Blue Monday (on Tuesday)

Jerry Wexler, who died Friday at the age of 91, brought an extraordinary range of interests to the work of making records, and perhaps for that reason he became one of popular music’s greatest pioneers. Like his friend and fellow blues obsessive John Hammond, Wexler was the right man in the right place at the right time, and it’s safe to say that if Jerry Wexler had never been born, American popular music would have taken a much different course.
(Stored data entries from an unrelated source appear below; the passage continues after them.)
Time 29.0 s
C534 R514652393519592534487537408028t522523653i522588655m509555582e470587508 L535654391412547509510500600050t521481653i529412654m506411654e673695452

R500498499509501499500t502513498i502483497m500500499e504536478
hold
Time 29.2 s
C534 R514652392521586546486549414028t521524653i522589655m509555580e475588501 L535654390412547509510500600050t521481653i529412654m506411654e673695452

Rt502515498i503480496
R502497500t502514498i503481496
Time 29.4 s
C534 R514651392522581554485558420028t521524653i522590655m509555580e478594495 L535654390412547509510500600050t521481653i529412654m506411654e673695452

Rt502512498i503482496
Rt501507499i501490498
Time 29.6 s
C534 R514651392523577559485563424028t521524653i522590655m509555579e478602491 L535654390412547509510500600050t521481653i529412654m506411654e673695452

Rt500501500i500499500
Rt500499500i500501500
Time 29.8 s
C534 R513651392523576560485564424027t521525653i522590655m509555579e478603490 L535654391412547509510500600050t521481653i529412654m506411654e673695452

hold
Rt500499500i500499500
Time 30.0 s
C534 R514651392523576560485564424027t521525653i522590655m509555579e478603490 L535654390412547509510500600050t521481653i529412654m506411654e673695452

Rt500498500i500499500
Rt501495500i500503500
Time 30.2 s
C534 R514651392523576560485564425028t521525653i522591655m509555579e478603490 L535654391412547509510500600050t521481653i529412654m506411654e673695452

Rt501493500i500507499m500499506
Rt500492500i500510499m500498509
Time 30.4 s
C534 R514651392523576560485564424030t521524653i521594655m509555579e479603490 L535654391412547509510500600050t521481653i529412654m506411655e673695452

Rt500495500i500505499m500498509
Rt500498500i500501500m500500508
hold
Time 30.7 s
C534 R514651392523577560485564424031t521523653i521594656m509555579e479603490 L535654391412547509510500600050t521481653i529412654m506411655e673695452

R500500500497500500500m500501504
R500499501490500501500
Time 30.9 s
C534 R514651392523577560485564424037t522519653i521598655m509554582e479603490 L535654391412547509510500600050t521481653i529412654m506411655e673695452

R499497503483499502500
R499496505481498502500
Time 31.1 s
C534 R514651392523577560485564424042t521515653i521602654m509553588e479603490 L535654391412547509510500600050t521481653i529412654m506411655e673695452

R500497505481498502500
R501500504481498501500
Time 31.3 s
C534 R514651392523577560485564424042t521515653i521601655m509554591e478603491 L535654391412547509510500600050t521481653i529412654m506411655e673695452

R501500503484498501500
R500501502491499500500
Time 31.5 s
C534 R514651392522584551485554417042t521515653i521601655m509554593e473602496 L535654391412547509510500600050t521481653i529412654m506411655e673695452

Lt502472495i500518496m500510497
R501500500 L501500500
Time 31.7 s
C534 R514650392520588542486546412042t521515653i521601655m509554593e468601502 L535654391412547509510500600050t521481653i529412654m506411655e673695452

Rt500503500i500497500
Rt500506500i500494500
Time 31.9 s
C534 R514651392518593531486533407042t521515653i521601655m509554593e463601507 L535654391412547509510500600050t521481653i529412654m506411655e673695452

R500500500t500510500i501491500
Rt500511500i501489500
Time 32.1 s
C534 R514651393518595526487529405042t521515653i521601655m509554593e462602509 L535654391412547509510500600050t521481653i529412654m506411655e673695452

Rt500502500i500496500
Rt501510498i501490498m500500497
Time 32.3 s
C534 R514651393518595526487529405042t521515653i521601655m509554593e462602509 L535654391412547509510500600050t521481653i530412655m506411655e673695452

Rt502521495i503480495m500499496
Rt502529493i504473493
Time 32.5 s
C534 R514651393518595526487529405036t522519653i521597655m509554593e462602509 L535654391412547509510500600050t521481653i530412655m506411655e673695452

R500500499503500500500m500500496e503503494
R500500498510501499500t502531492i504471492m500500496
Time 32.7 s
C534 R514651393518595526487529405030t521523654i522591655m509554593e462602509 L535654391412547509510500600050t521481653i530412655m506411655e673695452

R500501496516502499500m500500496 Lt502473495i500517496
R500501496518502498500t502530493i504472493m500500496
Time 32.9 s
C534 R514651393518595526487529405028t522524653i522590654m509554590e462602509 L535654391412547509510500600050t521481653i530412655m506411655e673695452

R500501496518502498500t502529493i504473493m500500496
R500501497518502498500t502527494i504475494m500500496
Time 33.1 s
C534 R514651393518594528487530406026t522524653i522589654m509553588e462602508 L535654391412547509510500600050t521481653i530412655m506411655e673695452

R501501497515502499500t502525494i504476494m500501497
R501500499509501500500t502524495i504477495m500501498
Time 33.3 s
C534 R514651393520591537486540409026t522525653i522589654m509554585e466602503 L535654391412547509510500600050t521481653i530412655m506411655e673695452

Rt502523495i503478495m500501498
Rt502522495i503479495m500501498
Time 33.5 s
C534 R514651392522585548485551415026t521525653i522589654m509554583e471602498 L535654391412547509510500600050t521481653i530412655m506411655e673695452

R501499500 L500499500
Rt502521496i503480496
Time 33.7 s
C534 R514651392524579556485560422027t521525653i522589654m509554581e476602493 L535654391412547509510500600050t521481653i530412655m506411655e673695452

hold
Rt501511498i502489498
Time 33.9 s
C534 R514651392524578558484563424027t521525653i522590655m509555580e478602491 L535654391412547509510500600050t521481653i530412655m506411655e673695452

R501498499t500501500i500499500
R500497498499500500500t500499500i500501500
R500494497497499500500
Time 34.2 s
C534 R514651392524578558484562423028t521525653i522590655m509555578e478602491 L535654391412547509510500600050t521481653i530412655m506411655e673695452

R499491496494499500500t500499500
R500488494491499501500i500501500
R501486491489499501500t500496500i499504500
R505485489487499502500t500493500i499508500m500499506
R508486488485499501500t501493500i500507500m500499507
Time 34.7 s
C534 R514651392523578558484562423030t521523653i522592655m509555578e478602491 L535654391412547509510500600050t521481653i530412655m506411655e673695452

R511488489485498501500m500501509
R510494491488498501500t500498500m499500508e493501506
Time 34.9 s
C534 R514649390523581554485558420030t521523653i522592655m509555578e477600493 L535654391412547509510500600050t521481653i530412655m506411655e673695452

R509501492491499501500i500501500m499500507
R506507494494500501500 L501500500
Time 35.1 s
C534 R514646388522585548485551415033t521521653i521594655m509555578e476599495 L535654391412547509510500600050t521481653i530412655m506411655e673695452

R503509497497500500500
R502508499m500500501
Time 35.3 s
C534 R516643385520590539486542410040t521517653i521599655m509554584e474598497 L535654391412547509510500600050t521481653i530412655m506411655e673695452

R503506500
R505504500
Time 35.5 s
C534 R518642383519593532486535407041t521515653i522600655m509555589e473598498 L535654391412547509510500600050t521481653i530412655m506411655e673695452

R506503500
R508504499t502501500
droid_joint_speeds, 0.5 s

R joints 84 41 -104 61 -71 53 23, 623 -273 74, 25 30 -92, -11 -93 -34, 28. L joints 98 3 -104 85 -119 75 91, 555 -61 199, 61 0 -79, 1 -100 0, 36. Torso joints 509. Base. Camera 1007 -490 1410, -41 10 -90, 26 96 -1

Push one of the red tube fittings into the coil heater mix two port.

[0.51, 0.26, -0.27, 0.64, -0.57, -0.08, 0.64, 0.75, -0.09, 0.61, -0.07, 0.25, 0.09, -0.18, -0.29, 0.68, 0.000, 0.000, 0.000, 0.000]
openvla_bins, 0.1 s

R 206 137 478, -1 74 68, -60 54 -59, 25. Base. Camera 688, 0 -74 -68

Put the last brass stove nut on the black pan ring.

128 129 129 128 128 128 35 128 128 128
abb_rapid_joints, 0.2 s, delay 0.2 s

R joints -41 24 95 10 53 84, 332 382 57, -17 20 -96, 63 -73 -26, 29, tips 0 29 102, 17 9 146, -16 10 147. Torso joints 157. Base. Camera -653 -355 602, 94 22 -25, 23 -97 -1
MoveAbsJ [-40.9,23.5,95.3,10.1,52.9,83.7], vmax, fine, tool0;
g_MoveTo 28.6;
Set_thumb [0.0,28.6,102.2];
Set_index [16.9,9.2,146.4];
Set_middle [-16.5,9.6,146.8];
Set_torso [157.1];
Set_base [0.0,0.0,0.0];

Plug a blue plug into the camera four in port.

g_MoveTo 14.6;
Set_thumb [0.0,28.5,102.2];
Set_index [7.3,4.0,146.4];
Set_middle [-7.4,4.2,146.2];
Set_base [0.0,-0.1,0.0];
As a young journalist under the spell of Ernest Hemingway, James M. Cain and John O’Hara, Wexler coined the term “rhythm and blues” to replace the “race music” term used to ghettoize black music. As a producer and partner in Atlantic Records, Wexler helped turn R&B into a commercial as well as an artistic force. He took young Aretha Franklin, whose career was going down the drain after some jazz-flavored recordings for Columbia Records, and brought out the sound that made her the Queen of Soul: with her first two Wexler-produced singles, “I Never Loved a Man (The Way I Love You)” and “Respect,” Franklin became a superstar. Wexler went on to produce Ray Charles, Solomon Burke and Dusty Springfield, and cultivated a relationship with Memphis-based Stax Records that brought its powerhouse soul music roster to a worldwide audience. Like Ahmet and Nesuhi Ertegun, who invited him to join Atlantic in 1953, Wexler was a hipster with business sense and invincible confidence in his own tastes, and (like the Erteguns) he was usually right.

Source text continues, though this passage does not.